Agents That Ship Are Boring

Adam J. SmithAdam J. Smith

A paper came out last week that I think is worth your time if you're building AI systems for enterprise. You can read the full thing here.

Melissa Pan and about two dozen co-authors surveyed 306 people who are actively building AI agents and conducted 20 in-depth interviews with teams that actually have systems running in production, serving real users. It's the first large-scale study of what AI agents actually look like in production environments.

The sample naturally skews toward successful deployments, which is what makes the findings useful to us, we're not interested in what might work in theory, but what's already working in practice.

Reliability Paradox

Nearly 40% of the practitioners surveyed say reliability is their primary development concern, and yet their agents are running in production environments, some serving millions of users. How do you ship something when your biggest worry is whether it works reliably? The answer, it turns out, is that you constrain everything. You design around the problem rather than solving it directly.

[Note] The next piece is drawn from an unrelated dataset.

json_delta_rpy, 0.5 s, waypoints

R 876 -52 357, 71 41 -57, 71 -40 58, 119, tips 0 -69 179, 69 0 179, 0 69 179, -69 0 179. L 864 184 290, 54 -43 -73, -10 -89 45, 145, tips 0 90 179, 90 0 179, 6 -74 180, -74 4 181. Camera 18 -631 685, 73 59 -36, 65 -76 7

68% of production agents execute ten or fewer steps before requiring human intervention, and almost half execute fewer than five. Eighty percent use predefined workflows rather than letting the agent figure out what to do next. Many systems operate in read-only mode, where the agent can analyze and recommend but never actually touch production state. Others run in sandboxed environments where mistakes stay contained. The agents that make it to production are the most legible and controllable ones. Teams are trading autonomy for reliability, and that trade seems to be working.

Fine-tuning is rare

Almost nobody is fine-tuning. Seventy percent of the interviewed teams use frontier models straight out of the box. Current models are already good enough for most well-scoped applications, and fine-tuning creates a maintenance burden because your customizations become brittle when things change or drift too far from the last training run. The teams that do fine-tune tend to do so selectively, for specific enterprise clients who need particular customizations, not as a default practice. This challenges an assumption I think many people hold, that custom-tuned models are a more advanced/desirable state to work towards. For a lot of use cases, prompting alone gets you there.

Prompts are long

About half of production systems use prompts under 500 tokens, which is what you'd expect. But there's a long tail: 12% of systems exceed 10,000 tokens. Prompt complexity seems to correlate with system maturity. As teams iterate and encounter edge cases, the prompts accumulate handling for those edges, domain context, guardrails, and all the little instructions that keep the system on track. 79% of respondents construct these prompts manually, or with light LLM assistance for refinement. Automated prompt optimization tools—DSPy and the like—show up in fewer than 9% of deployments. Teams want to see exactly what's going into the prompt and maintain direct control over it.

Evals are still immature

Seventy-four percent of teams rely primarily on human-in-the-loop evaluation, having actual people review agent outputs. About half use LLM-as-judge approaches, but there's a key detail: every single interviewed team using LLM judges also uses human verification on top of it. Nobody trusts the automated judge alone. 75% of teams don't use formal benchmarks at all. The ones that do build benchmarks describe the process as painful, one team spent months creating 40 test scenarios, then another six months scaling to 100. The fundamental problem is domain specificity. Production tasks don't map cleanly to public benchmarks, and creating ground truth data from scratch is genuinely hard work.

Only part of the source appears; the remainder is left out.